Monday, December 10, 2007

in the pre-predawn

Once again sleeplessness drove me from bed, this time at about 4:00, into the cold darkness of the house. It was too late for whisky so I poured myself a glass of cranberry juice, twisted on the knobs for our electric heat (–2° C outside), pulled the living-room furniture back into its regular daytime configuration (seating not aimed at the TV), opened up Asimov's Guide to the Bible (Old Testament), and started reading.

I'd woken at around 2:45. By 4:00 I could tell that my racing thoughts would lead me only further into wakefulness. Might as well get up and do something productive.

And it was productive. While my mind is engaged with something to do, it is not distracted by worries and problems. I read up on Exodus, highlighting as I went.

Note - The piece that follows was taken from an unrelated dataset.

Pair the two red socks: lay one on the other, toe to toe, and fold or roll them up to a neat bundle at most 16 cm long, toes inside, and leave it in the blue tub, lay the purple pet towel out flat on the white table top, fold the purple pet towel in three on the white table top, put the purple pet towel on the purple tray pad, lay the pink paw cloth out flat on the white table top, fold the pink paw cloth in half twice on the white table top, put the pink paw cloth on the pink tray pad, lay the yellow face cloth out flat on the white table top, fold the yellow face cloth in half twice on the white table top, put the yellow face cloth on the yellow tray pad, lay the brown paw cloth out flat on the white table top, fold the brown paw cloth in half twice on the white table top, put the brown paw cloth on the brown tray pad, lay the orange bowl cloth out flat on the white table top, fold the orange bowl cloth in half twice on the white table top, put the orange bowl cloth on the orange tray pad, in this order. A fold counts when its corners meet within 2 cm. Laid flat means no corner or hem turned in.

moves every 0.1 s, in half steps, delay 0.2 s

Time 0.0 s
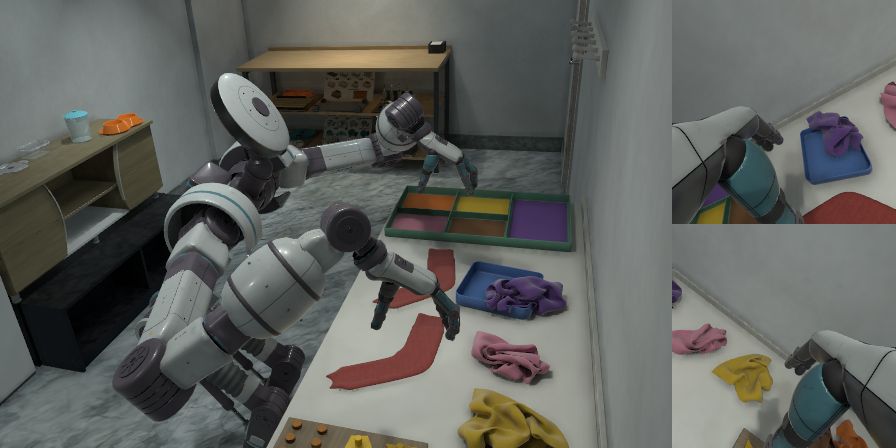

Is there any use knowing things about Exodus? Isaac Asimov must have thought so. He wrote two good-sized guides to the Bible, even though he was a chemist (I think) by training and a sci-fi author by avocation. His interests were truly wide-ranging, and for that reason alone I like him and am inclined to trust him. His tone is always interested, balanced; skeptical but also open-minded--a brace of mental qualities that I particularly admire and regard as traits of the greatest minds. Without apparent effort, he brings tremendous erudition to any topic, seamlessly working all kinds of nuggets of otherwise hard-to-find information into his exposition. Asimov's prose style itself is a model of simplicity and clarity.

An hour and a quarter (and two glasses of cranberry juice) later, I was feeling the chill, and my eyes were feeling gritty and unrested. I stalked back up to bed and crawled in to warm up and rest my eyes for the last 15 minutes before the alarm went off and it was time to formally start the day.